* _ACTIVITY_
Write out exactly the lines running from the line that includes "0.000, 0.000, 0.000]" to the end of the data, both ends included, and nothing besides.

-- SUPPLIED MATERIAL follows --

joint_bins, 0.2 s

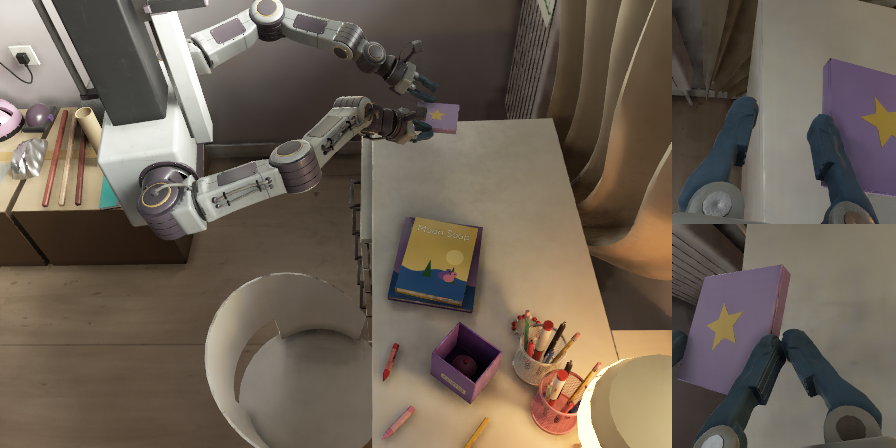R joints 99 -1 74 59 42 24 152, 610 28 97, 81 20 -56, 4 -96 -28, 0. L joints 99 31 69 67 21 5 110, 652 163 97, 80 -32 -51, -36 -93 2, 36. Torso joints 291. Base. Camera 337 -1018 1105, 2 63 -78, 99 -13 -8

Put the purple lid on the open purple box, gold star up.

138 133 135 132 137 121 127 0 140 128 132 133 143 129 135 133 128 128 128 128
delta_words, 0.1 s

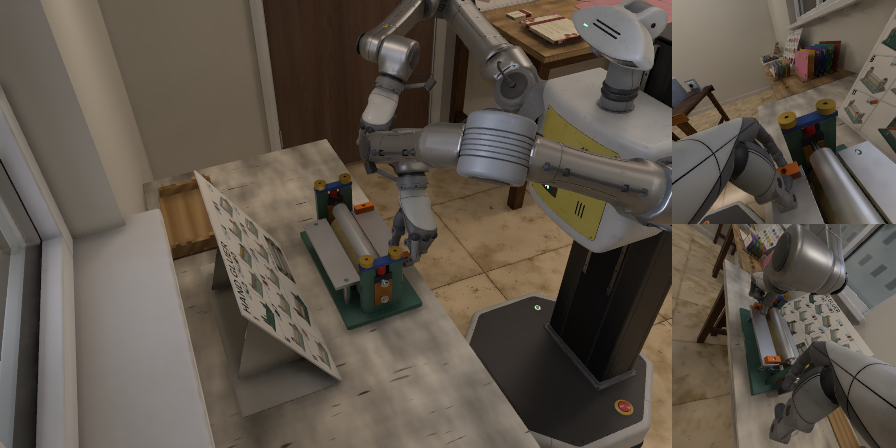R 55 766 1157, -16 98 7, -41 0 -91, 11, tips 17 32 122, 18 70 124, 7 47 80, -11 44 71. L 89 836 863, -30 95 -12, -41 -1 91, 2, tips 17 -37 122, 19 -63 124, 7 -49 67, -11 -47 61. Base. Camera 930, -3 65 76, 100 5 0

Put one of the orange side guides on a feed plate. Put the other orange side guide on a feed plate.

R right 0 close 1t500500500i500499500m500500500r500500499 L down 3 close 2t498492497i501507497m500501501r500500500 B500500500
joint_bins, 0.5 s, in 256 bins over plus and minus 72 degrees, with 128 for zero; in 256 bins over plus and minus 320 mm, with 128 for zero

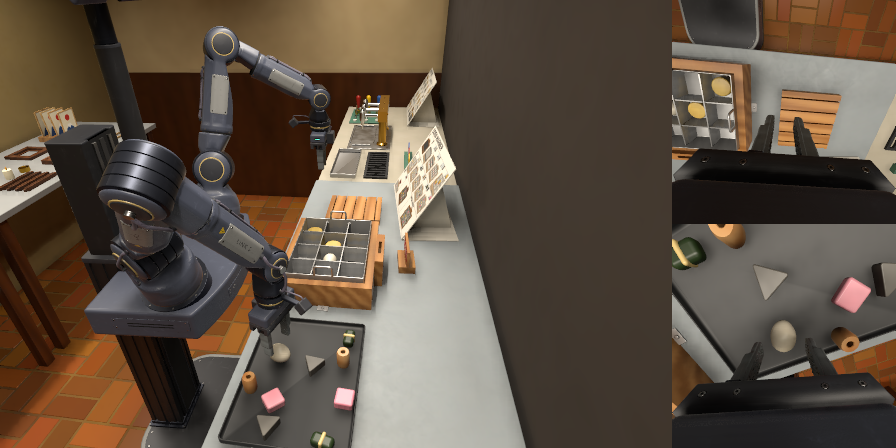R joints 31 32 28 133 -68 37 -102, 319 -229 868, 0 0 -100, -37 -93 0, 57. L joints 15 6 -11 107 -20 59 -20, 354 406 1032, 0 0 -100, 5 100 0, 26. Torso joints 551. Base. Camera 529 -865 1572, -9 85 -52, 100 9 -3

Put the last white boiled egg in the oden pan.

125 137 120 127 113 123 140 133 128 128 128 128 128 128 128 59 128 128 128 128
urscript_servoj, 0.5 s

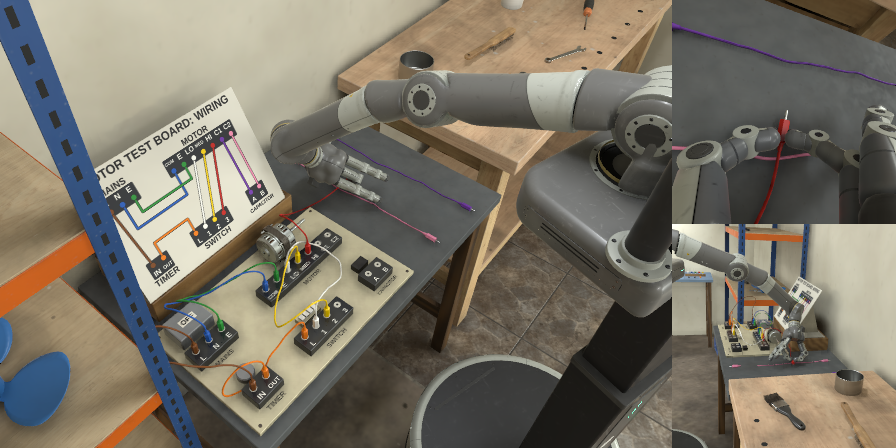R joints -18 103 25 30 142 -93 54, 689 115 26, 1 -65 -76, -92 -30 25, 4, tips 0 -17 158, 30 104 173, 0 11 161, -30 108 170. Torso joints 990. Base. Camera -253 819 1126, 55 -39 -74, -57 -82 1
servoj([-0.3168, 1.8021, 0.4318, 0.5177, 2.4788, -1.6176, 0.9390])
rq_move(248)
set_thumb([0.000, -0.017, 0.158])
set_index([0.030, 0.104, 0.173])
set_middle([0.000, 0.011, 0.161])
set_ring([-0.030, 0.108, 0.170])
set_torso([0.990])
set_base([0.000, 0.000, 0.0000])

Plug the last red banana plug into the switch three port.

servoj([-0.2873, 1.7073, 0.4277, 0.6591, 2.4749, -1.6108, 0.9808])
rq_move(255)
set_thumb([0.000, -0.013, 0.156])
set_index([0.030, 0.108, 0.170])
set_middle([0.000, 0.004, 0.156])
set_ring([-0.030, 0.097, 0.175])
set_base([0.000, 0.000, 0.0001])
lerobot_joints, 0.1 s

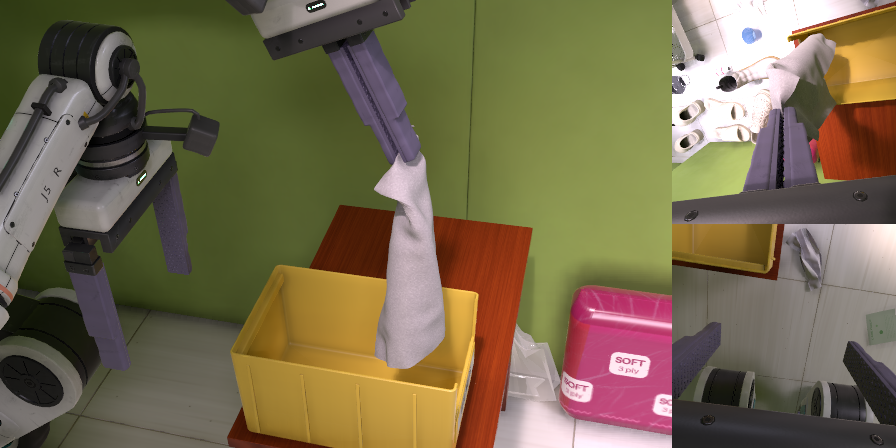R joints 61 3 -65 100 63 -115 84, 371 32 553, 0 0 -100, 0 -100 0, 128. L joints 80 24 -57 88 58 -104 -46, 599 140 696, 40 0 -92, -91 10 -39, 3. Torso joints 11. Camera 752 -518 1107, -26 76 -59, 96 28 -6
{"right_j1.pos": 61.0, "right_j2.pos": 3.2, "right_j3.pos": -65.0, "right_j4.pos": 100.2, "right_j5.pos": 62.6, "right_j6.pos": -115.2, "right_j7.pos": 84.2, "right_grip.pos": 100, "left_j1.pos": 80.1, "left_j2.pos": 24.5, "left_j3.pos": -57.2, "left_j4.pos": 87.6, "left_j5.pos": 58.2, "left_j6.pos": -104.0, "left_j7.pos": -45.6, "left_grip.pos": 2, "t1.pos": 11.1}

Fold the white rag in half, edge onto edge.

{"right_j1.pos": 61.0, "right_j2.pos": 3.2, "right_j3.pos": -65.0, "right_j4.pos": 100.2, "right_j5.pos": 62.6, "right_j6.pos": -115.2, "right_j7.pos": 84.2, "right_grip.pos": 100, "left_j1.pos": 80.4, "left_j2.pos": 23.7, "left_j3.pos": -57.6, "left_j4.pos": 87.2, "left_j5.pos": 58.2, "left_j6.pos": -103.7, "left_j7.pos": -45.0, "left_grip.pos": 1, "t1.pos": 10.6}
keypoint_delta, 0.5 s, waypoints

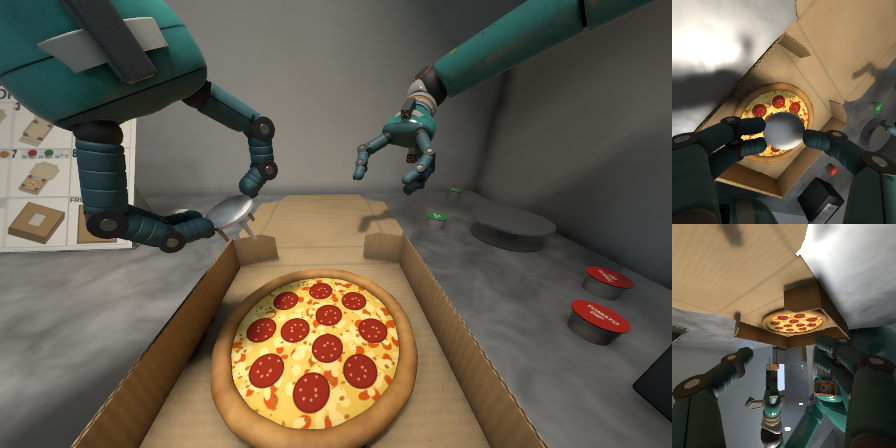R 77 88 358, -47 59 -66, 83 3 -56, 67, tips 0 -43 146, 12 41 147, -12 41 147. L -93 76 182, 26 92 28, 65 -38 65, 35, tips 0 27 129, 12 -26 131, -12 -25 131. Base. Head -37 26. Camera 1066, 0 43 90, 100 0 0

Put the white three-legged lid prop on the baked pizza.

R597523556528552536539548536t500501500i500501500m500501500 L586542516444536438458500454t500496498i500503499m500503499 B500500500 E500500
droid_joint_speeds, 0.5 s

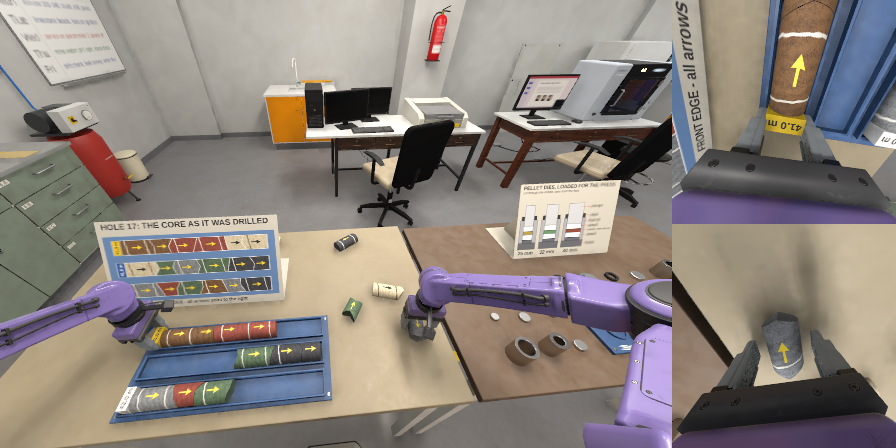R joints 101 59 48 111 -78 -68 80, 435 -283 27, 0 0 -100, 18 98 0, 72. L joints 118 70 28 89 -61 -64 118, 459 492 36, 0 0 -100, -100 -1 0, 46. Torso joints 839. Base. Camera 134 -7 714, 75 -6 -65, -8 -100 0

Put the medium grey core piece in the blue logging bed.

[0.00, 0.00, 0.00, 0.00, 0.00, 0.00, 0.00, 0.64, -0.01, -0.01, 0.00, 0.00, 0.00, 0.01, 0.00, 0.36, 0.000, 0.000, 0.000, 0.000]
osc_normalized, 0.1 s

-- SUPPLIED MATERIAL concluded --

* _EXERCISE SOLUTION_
[0.00, 0.00, 0.00, 0.00, 0.00, 0.00, 0.00, 0.64, -0.01, -0.01, 0.00, 0.00, 0.00, 0.01, 0.00, 0.36, 0.000, 0.000, 0.000, 0.000]
osc_normalized, 0.1 s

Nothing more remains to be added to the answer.